Como ya dije antes, cuando una mente rígida establece un juicio acerca de algo o alguien permanece anclada o apegada al mismo de manera obstinada, sin realizar ajustes sustanciales aunque la experiencia le demuestre lo contrario. En cierto sentido nos enamoramos de nuestras creencias. No sólo creemos a pies juntillas en nuestros esquemas sino que, como todo animal de costumbres, creamos lazos afectivos y nos encariñamos con lo viejo.42 Un amigo mío ama profundamente su apartamento, que es lo más parecido a una pocilga. Él no atiende a razones (tampoco las tiene): simplemente ama su espacio de manera incondicional, como si lo atara a él un vínculo genético.
Recuerdo que, en cierta ocasión, me llamaron del colegio donde estudiaba una de mis hijas porque continuamente desaparecían lápices en su aula; y ella era una de las «sospechosas» de robarlos. Lo primero que pensé cuando me lo comentaron fue que mi hija no era una ladrona y que ese colegio era una porquería. Por aquel entonces, mi hija tenía ocho años y yo era bastante sobreprotector. Me presenté ante el director y demás profesores con una marcada indignación de padre maltratado, sin haber hablado siquiera con mi hija. Al ver mi exaltación y mi actitud defensiva, una psicóloga me preguntó: «¿Usted está totalmente seguro de que su hija no ha robado los lápices? ¿Pondría las manos en el fuego? ¿Diría que es absolutamente imposible?». Mi respuesta fue categórica y dogmática: «Sí, estoy totalmente seguro, pondría las manos en el fuego y es absolutamente imposible.» A los pocos días descubrieron que el niño responsable era de otra aula y mi orgullo fue resarcido. Lo que quiero señalar con esta anécdota es que en el momento del interrogatorio, aun a sabiendas de que la cleptomanía es común en ciertos niños y que de ninguna manera puede censurarse éticamente a un menor por ello, yo sentía que estaban atacando moralmente a mi familia. Habría apostado la vida sin dudarlo, cuando, en realidad, las tres preguntas que me hizo la psicóloga deberían haberme hecho aterrizar. Mi racionalidad se vino a pique y mi afecto me llevó a descartar de plano todo aquello que estuviera en contra de mi encolerizado pensamiento. No fui flexible, no le di cabida a la reflexión. En otras palabras: el que tomó la decisión fue el corazón herido.

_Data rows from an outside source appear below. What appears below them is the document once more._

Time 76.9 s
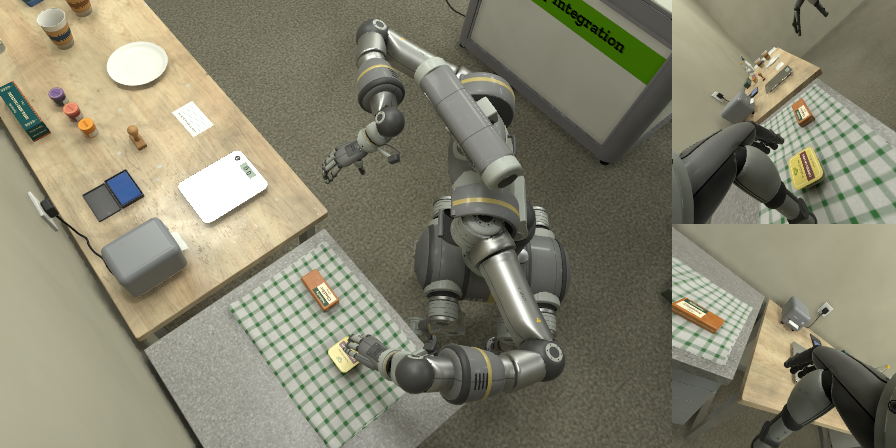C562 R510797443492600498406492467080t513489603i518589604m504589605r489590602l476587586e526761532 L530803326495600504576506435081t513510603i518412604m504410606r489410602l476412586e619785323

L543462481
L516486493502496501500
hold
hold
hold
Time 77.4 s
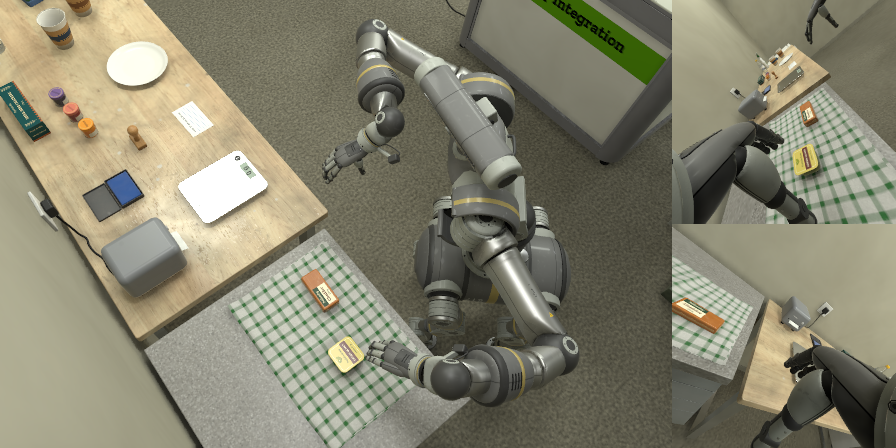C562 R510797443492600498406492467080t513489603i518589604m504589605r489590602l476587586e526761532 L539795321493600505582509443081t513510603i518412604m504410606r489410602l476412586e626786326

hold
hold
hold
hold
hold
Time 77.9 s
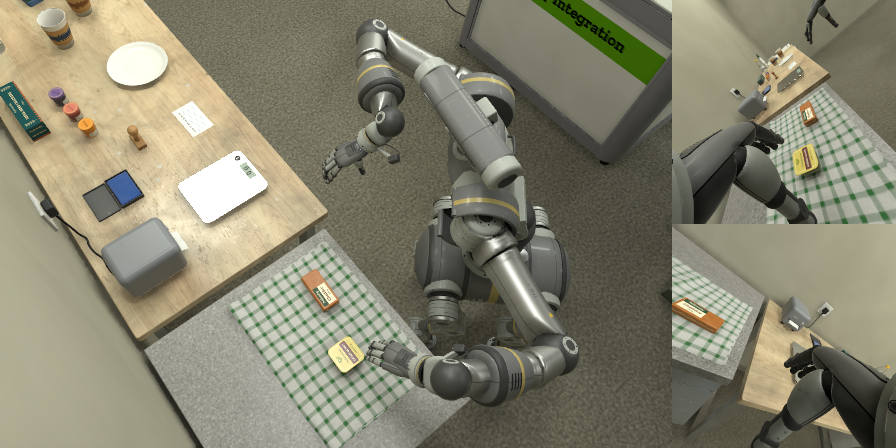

¿Cómo defienden las mentes rígidas sus dogmas, si los hechos objetivos las contradicen? ¿Cómo logran seguir aferradas a sus ideas, pese a la irracionalidad de las mismas? ¿Por qué la vida cotidiana no las lleva a cambiar y abandonar la obstinación? El procedimiento de automantenimiento es el siguiente: consciente o inconscientemente, manipulan la información a su favor. Señalaré algunas de estas operaciones psicológicas defensivas por las cuales la mente dogmática mantiene a raya la información discrepante para no desprenderse de sus esquemas y mantenerlos activos: apelación a la autoridad; «ya lo he decidido»; razonamiento emocional; «todo es posible» y «la cosa podría ser peor».
42. Zajonc, R. B. (1980). «Feeling and thinking: Preferences need no inferences.» American Psychologist, 35, 151-175.